Symptom: SMTP shows timeout occurred or DNS shows DNS resolve failed even though DNS servers are correct and ports are open.

Add at position 1 (before WAN-DROP):

/ip/firewall/filter/add chain=input action=accept connection-state=established,related place-before=1 comment="Allow established/related input"

Verify with: /ip/firewall/filter/print count where chain=input

L2TP server IPSec secret

The L2TP server's IPsec PSK (ipsec-secret) is in cleartext in the config. Ensure it:

  • Is a strong random string (12+ characters)
  • Is stored in the password manager / recovery bundle
  • Is NOT shared across routers (unique per router)

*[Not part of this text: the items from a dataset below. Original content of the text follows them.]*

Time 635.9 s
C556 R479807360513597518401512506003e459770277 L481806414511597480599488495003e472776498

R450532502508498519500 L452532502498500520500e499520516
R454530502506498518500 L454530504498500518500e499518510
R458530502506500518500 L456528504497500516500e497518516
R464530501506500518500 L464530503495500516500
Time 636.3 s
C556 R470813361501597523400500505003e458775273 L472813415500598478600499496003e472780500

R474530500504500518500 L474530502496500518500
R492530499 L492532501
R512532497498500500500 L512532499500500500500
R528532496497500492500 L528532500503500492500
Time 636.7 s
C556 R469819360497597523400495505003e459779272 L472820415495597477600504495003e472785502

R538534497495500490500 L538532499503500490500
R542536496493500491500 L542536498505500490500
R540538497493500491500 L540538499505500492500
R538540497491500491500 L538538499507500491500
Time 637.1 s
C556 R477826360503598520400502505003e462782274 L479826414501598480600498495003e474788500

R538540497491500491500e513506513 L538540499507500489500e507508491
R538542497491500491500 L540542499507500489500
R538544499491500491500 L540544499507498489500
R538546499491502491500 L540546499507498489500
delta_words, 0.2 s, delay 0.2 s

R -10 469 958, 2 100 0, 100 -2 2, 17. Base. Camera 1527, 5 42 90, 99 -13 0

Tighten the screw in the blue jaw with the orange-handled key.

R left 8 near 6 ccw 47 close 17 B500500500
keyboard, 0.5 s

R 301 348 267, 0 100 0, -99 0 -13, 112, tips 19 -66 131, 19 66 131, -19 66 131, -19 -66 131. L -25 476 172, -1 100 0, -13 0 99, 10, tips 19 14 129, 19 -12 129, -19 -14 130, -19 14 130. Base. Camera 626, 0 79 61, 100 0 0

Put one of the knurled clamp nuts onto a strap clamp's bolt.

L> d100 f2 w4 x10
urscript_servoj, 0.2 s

Common failure: WireGuard public key mismatch

This is the most common cause of "tunnel configured correctly but 0 B received". The router's config export (/export show-sensitive) includes the WireGuard private key, but RouterOS may have regenerated it since that export was saved. The public key in the export is now stale.

Diagnosis: Server wg show shows TX counts increasing but RX stays at 0, even though the router pingable on WAN IP and UDP port is accessible.

Fix: Read the router's ACTUAL public key directly:

/interface/wireguard/print detail where name=wg-itpp

Compare public-key= from that output with the server's wg show peer public key. If mismatched:

  1. Update the server's /etc/wireguard/wg0.conf [Peer] section with the correct public key
  2. Restart wg-quick@wg0
  3. Verify handshake appears within seconds

Prevention: Never trust public-key= from a config export file. Always verify against the live router's interface. The export captures the key at export time; it can go stale if the router regenerates its WG keys during a config reset or manual rekey.